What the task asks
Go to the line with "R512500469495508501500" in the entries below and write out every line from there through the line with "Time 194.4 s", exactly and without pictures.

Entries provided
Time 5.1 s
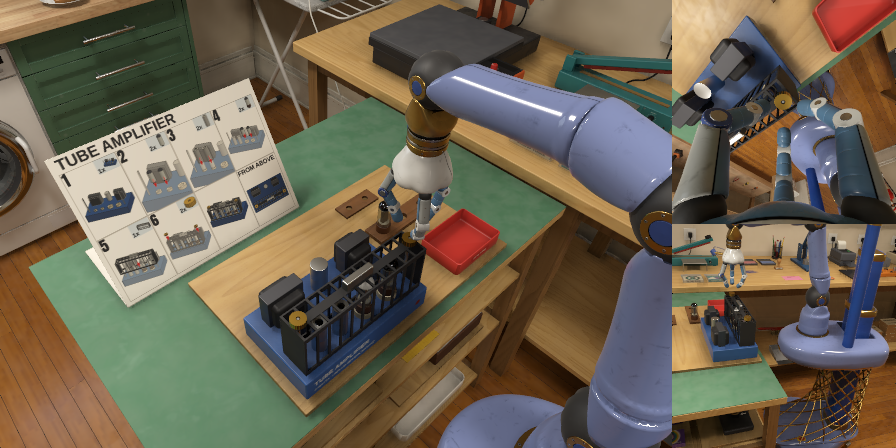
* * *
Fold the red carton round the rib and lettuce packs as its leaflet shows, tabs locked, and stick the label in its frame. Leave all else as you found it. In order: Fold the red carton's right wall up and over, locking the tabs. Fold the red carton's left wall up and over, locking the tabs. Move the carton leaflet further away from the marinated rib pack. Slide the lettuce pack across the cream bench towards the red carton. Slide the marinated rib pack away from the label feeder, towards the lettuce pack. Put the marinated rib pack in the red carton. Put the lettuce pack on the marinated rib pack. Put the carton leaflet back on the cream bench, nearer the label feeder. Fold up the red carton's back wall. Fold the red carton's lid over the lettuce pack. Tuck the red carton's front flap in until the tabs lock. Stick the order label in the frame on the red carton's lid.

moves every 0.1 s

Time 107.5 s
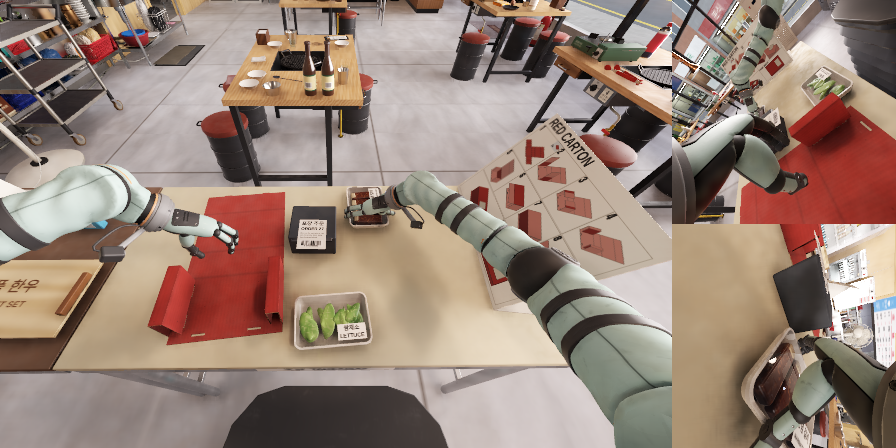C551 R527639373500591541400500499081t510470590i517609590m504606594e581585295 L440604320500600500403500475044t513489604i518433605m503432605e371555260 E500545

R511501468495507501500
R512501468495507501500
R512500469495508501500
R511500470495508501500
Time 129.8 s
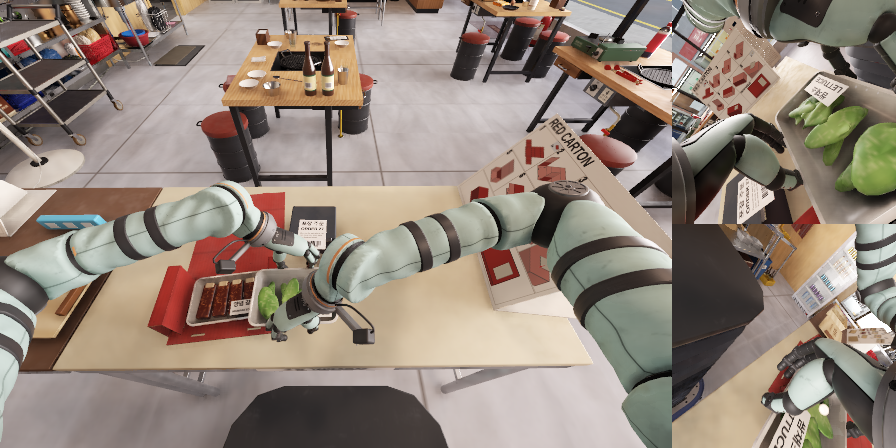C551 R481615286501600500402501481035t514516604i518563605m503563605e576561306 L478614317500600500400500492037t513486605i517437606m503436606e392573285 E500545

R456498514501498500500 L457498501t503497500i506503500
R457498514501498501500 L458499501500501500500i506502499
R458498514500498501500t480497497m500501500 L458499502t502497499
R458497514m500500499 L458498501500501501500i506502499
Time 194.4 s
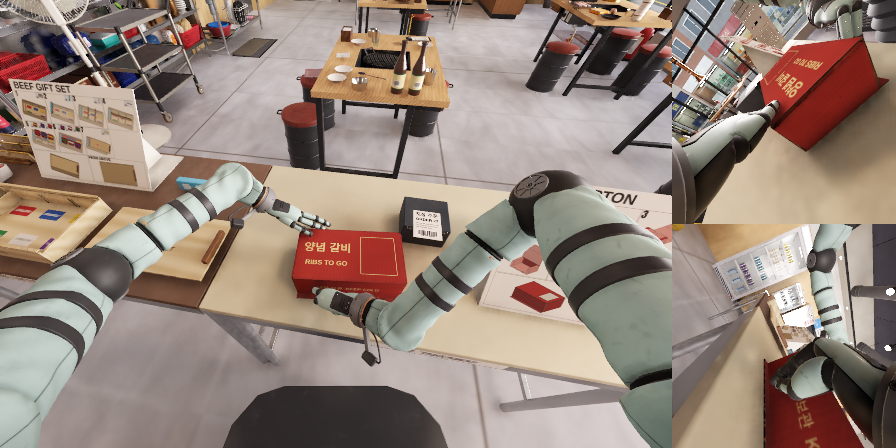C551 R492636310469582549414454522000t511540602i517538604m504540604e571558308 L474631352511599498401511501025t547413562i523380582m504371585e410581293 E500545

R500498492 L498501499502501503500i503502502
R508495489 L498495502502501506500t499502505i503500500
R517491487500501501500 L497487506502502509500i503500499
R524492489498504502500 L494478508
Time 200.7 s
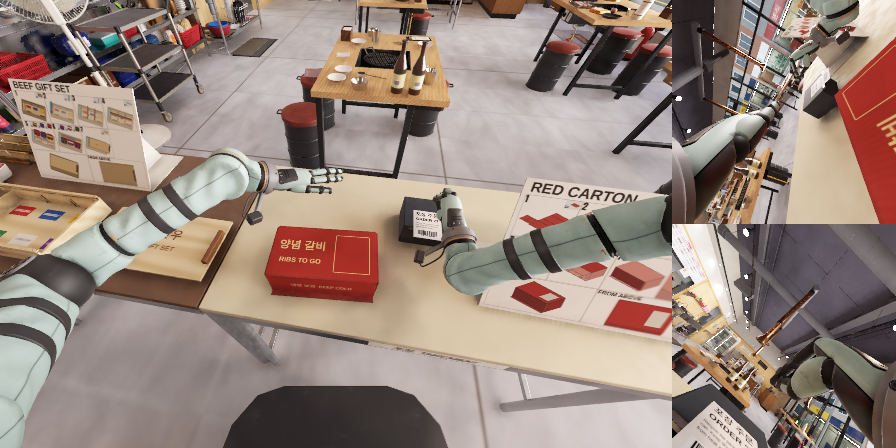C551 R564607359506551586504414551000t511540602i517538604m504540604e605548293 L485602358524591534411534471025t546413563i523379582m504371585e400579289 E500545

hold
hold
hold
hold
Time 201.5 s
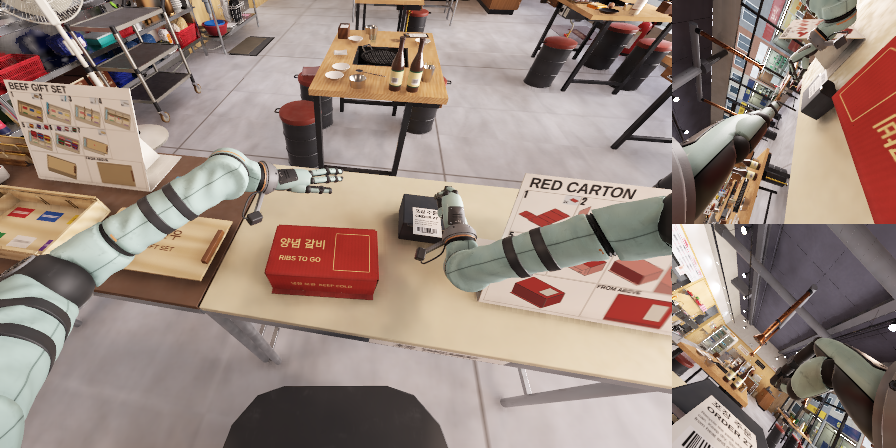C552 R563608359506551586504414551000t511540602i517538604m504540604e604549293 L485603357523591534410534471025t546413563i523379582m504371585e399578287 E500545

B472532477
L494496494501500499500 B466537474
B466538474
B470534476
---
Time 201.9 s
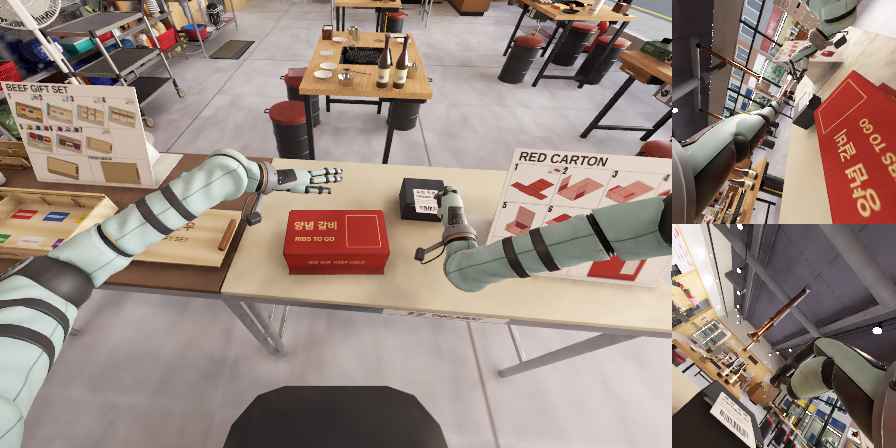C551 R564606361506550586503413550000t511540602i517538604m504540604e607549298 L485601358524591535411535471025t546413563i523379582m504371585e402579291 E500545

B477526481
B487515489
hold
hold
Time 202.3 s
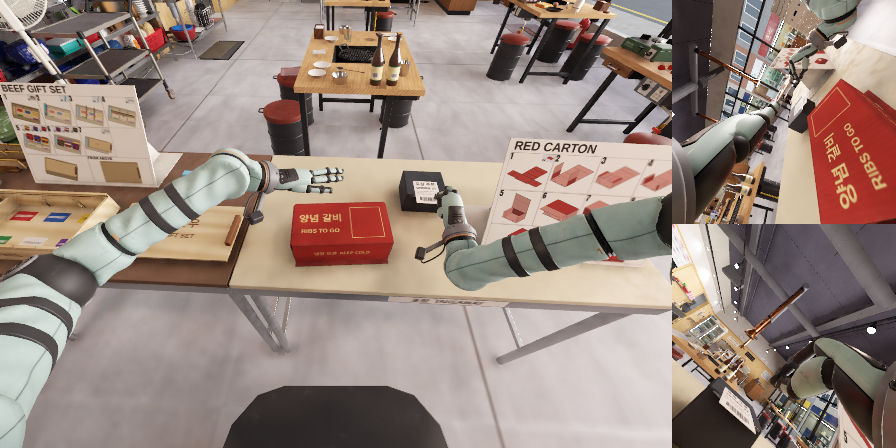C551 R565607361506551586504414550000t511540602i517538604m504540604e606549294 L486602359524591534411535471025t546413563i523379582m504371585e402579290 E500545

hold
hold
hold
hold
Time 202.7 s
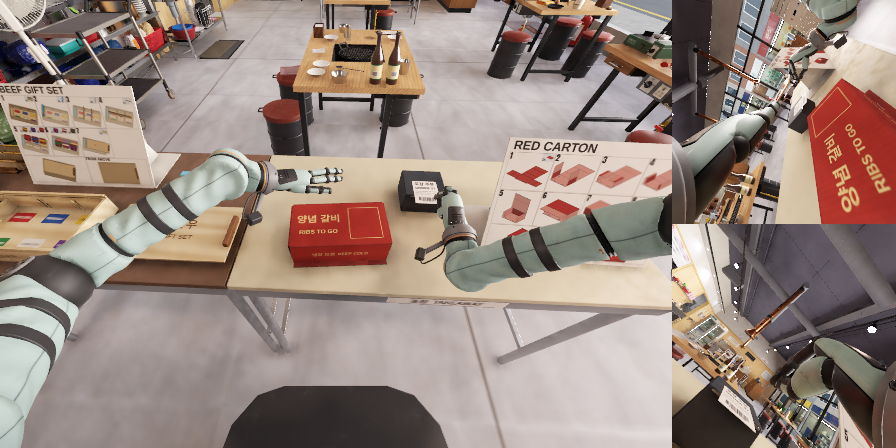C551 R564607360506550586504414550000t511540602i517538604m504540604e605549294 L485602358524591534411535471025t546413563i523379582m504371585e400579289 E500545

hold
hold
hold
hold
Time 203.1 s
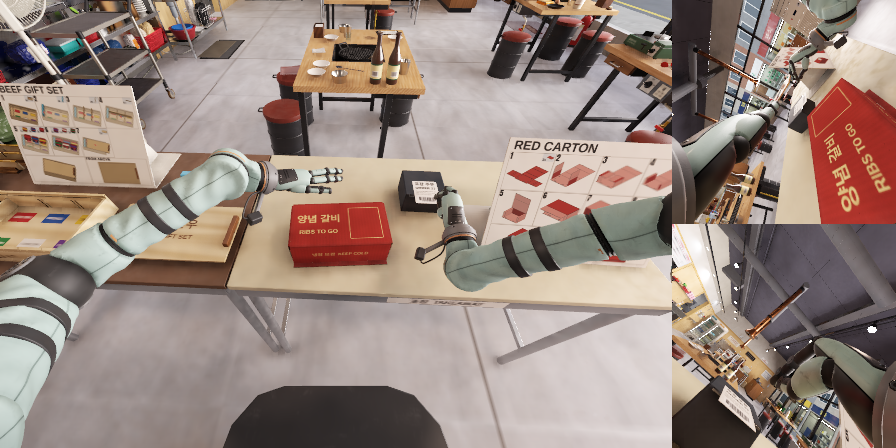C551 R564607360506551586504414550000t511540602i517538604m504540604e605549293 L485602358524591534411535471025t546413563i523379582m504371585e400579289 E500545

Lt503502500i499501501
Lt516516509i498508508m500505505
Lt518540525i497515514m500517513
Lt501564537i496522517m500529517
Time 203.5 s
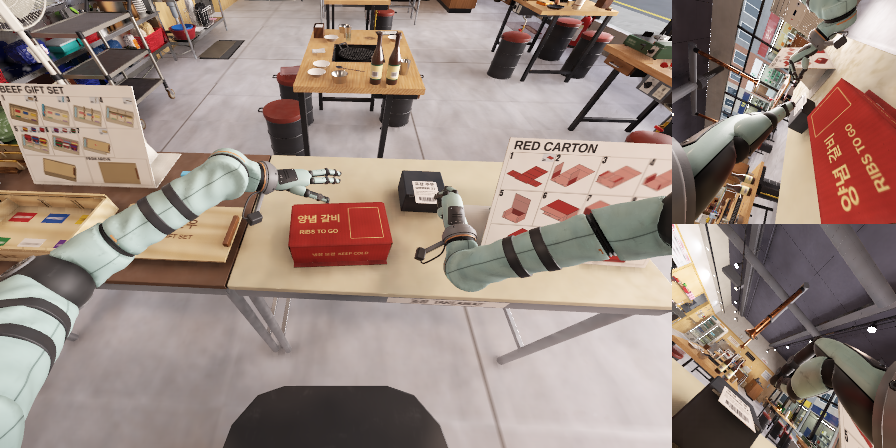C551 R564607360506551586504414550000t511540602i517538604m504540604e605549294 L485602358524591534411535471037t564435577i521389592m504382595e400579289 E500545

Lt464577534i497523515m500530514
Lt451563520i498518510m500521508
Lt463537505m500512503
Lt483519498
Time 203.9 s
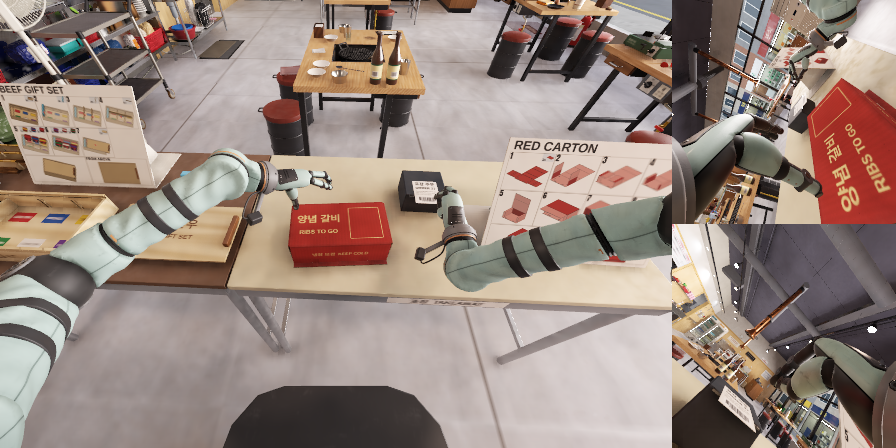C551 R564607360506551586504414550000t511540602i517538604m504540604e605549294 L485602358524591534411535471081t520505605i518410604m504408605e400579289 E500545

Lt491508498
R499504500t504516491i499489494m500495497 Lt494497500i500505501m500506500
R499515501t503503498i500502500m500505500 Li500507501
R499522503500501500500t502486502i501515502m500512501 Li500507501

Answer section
R512500469495508501500
R511500470495508501500
Time 129.8 s
C551 R481615286501600500402501481035t514516604i518563605m503563605e576561306 L478614317500600500400500492037t513486605i517437606m503436606e392573285 E500545

R456498514501498500500 L457498501t503497500i506503500
R457498514501498501500 L458499501500501500500i506502499
R458498514500498501500t480497497m500501500 L458499502t502497499
R458497514m500500499 L458498501500501501500i506502499
Time 194.4 s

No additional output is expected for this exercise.